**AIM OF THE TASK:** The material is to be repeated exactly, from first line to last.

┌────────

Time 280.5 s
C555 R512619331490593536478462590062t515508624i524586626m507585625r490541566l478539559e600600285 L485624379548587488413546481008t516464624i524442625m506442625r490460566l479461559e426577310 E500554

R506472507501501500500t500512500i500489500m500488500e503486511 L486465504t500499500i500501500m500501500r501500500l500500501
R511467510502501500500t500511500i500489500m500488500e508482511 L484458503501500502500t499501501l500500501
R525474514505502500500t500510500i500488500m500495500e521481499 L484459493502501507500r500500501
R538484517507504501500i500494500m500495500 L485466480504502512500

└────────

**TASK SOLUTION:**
Time 280.5 s
C555 R512619331490593536478462590062t515508624i524586626m507585625r490541566l478539559e600600285 L485624379548587488413546481008t516464624i524442625m506442625r490460566l479461559e426577310 E500554

R506472507501501500500t500512500i500489500m500488500e503486511 L486465504t500499500i500501500m500501500r501500500l500500501
R511467510502501500500t500511500i500489500m500488500e508482511 L484458503501500502500t499501501l500500501
R525474514505502500500t500510500i500488500m500495500e521481499 L484459493502501507500r500500501
R538484517507504501500i500494500m500495500 L485466480504502512500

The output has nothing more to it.